Cuando actualmente se plantea la necesidad de reivindicar lo auténtico y la autenticidad frente a la “post-verdad” y el trasvase e intercambio de principios ideológicos entre los distintos partidos que se disputan el electorado, parece oportuno precisar la importancia de lo auténtico como único criterio para identificar la realidad de las cosas y el comportamiento de las personas. También sirve para distinguir la copia de lo original y la imitación del modelo.
Lo auténtico, en principio, no tiene por qué expresar ningún concepto axiológico o de valor, pues literalmente autentico significa lo que se corresponde con su autor que es lo que realmente da autenticidad a su obra. Según esa idea lo auténtico se opone a lo fraudulento o falsificado, que consiste en hacer pasar lo falso por auténtico o como se dice vulgarmente “dar gato por libre”.

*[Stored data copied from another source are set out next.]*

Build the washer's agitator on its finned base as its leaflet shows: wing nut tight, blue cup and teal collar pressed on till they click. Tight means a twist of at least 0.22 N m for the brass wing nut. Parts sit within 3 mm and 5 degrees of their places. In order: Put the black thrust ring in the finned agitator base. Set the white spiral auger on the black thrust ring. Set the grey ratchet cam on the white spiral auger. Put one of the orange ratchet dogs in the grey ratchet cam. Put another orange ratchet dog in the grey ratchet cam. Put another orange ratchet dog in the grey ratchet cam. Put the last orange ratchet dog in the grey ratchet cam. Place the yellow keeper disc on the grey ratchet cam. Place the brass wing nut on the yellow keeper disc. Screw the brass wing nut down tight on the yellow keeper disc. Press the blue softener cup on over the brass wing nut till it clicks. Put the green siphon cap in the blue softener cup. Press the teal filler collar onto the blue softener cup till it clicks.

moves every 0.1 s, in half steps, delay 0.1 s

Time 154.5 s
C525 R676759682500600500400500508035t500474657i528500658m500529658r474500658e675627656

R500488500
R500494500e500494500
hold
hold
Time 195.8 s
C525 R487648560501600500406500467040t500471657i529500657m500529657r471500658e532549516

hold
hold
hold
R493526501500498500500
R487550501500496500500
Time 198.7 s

Aun respetando el contenido original de un texto, si se reproduce y no se reconoce o expresa la paternidad intelectual de su autor se incurre en el “plagio” o apropiación indebida de las ideas y pensamientos ajenos, utilizándolos como propios, lo que llevó a dimitir de sus cargos académicos y puestos de responsabilidad a quienes cometieron tan grave falta de deontología.
Si nos referimos a la conducta humana, auténtica es la persona que es fiel a sí misma y ajena a toda coacción, actuando sin hipocresía ni impostura. Si por “sus actos los conoceréis” es importante que el ser y el parecer se correspondan e identifiquen. En este sentido, la autenticidad está reñida con la ambigüedad y la indefinición. Más aun, la autenticidad solo existe si sirve para conocer la identidad de las cosas consigo mismas, es decir, su esencia y naturaleza y a las personas si actúan “por sí mismas”, es decir, sin influencias externas y coacciones y sí conforme a su personalidad y convicciones.
Es evidente que en el terreno político se observa un progresivo deterioro de la autenticidad de los políticos y de sus mensajes. Incluso en éstos es difícil determinar cuáles son sus verdaderos orígenes y raíces pues hasta se ha llegado a decir que la propia caída de la socialdemocracia obedece entre otras causas “a morir de éxito”, es decir, a ver incorporadas sus más importantes reivindicaciones sociales a los programas de los demás partidos.